Understanding memory allocation


I’ve a model which accepts a series of inputs and uses previous predictions as inputs for subsequent predictions. So a batch, for instance, is a python list with a series of inputs and each input in the list can have batch dimension. I’ve an evaluation loop like this with memory allocation printed out after each prediction:

    # compute metrics over the dataset
    for i, batch in enumerate(tqdm(dataloader)):
        if params.cuda:
            batch = net.batch_to_cuda(batch)
        print('memory allocated for model and input batch:', torch.cuda.memory_allocated(0))

        output_batches = []
        targets = []
        losses = []

        # Train on consecutive predictions -- feeding previous predictions as "previous" frames.
        for j, model_in in enumerate(batch):
            # Ground truth

            # Replace neigbor_hd with prior predictions
            for k, out in enumerate(reversed(output_batches)):
                if k < len(model_in['previous']):
                    model_in['previous'][k] = out

            # compute model output and loss
            loss = loss_fn(output_batches[j], targets[j])

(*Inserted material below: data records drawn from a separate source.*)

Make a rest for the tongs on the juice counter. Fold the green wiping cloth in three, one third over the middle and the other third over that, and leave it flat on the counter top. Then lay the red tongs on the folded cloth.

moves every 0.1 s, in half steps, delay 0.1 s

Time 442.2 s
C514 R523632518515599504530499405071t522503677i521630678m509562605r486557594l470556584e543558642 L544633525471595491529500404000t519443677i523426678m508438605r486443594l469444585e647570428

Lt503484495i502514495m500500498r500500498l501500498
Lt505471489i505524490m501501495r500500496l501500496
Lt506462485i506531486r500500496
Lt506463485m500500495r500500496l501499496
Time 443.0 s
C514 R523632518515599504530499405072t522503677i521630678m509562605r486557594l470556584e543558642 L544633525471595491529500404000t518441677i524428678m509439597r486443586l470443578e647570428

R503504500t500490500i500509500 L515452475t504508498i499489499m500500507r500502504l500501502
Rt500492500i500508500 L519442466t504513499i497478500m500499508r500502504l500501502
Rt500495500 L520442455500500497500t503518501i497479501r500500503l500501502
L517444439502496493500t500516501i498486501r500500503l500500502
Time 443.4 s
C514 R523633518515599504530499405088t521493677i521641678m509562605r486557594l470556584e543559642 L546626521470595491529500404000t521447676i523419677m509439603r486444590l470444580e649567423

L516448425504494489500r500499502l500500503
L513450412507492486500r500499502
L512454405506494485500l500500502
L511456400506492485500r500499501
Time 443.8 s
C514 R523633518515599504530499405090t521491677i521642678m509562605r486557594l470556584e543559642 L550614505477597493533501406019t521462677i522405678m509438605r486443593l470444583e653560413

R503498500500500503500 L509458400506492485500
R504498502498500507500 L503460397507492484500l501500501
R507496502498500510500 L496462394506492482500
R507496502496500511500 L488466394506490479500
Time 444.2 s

            print('memory allocated after pred %d:' % j, torch.cuda.memory_allocated(0))
        total_output_size = 0
        for out in output_batches:
            total_output_size += out.element_size() * out.nelement()
        print('Total output size:', total_output_size)

Since each prediction is an independent inference, and noting the fact that I only indent to use the value of the previous prediction, shouldn’t the memory allocated after each prediction should remain the same? But, I’m seeing progressive allocation of more and more memory:

memory allocated for model and input batch: 198102016
memory allocated after pred 0: 4024618496
memory allocated after pred 1: 7850085888
memory allocated after pred 2: 11675553280
Total output size: 3145728

You have a single autograd graph here, with pending gradient computations for all iterations, hence nothing gets released. loss.backward() inside the loop may help, but you’d have to split graph by .detach() -ing model outputs passed to a next model.

@googlebot You’re right, for training loop, I detached the previous model outputs when using them as next inputs, memory allocated remains the same after each prediction. For evaluation though, apparently I just needed to add this to torch.no_grad() context and memory is freed after each prediction.